But Islamic Iran is only part of the story. The Jewish community of Iran is one of the oldest of the diaspora. Its modern representatives claim a direct link with the Jews released from their Babylonian captors by Kurosh - the Achaemenid King Cyrus - in 539 BC. Purim itself commemorates the events described in the book of Esther, the story of the Persian Queen - herself a Jew - who persuaded her husband, Ahasuerus not to carry out his minister Haman’s plan to have the Jewish population of the empire murdered.
This is ancient history of course, but Jews have played their part in Iranian society for many centuries and to some extent still do. Outside the country, particularly in the US and Israel, Iranian Jews form a distinct and vocal group. Here’s something you might not have realised: the president of Israel between 2000 and 2007 was Iranian-born.
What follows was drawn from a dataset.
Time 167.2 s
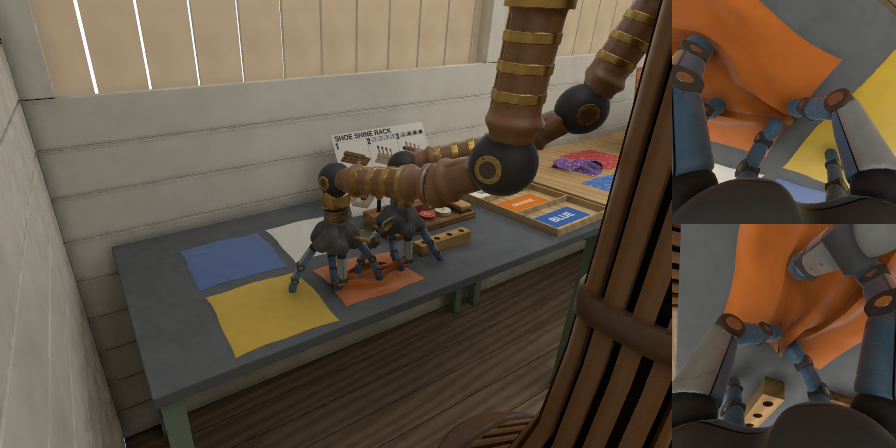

Christianity has a shorter but equally fascinating history in Iran, where it is most strongly associated with the Armenian ethnic minority. In the 17th century, displaced by Iran’s wars against the Ottomans, thousands of Armenians settled in Isfahan, where their descendants still live. The magnificent Vank cathedral, which has a mosque-like dome decorated with paintings of cherubs and angels, is a striking and unexpected testament to their faith. Isfahan was also a focus for Iran’s small Anglican community for much of the 20th century, led from by 1961 the Iranian Bishop Hassan Dehqani-Tafti. Seen as closely allied to British and American interests, however, it did not survive the revolution. The Bishop, who was shot at and whose son was murdered, left the country soon afterwards and spent the rest of his life in England.